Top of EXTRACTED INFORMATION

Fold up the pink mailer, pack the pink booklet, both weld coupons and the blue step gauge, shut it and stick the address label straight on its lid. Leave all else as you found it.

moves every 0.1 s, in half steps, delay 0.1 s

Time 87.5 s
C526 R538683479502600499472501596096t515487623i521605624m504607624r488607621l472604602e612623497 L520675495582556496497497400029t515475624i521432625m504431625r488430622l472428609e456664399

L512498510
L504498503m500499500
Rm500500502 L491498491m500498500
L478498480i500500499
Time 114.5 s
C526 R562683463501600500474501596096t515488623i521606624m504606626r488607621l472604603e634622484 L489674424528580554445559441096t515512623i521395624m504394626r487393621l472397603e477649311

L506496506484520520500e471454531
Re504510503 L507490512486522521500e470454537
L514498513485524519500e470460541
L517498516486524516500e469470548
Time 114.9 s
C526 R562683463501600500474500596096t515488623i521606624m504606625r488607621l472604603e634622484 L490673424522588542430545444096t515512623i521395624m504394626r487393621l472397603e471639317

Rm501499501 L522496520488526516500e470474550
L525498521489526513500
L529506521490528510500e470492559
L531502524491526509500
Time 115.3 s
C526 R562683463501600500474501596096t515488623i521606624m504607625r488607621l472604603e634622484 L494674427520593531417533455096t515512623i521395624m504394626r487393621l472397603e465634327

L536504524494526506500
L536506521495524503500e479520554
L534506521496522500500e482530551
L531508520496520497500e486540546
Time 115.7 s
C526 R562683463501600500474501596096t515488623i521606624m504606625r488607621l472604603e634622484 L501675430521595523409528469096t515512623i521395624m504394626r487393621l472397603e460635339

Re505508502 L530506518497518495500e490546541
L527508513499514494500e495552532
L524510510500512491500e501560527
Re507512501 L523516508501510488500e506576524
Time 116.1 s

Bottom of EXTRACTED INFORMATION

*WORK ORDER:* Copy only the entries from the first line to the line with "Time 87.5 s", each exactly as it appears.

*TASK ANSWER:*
Fold up the pink mailer, pack the pink booklet, both weld coupons and the blue step gauge, shut it and stick the address label straight on its lid. Leave all else as you found it.

moves every 0.1 s, in half steps, delay 0.1 s

Time 87.5 s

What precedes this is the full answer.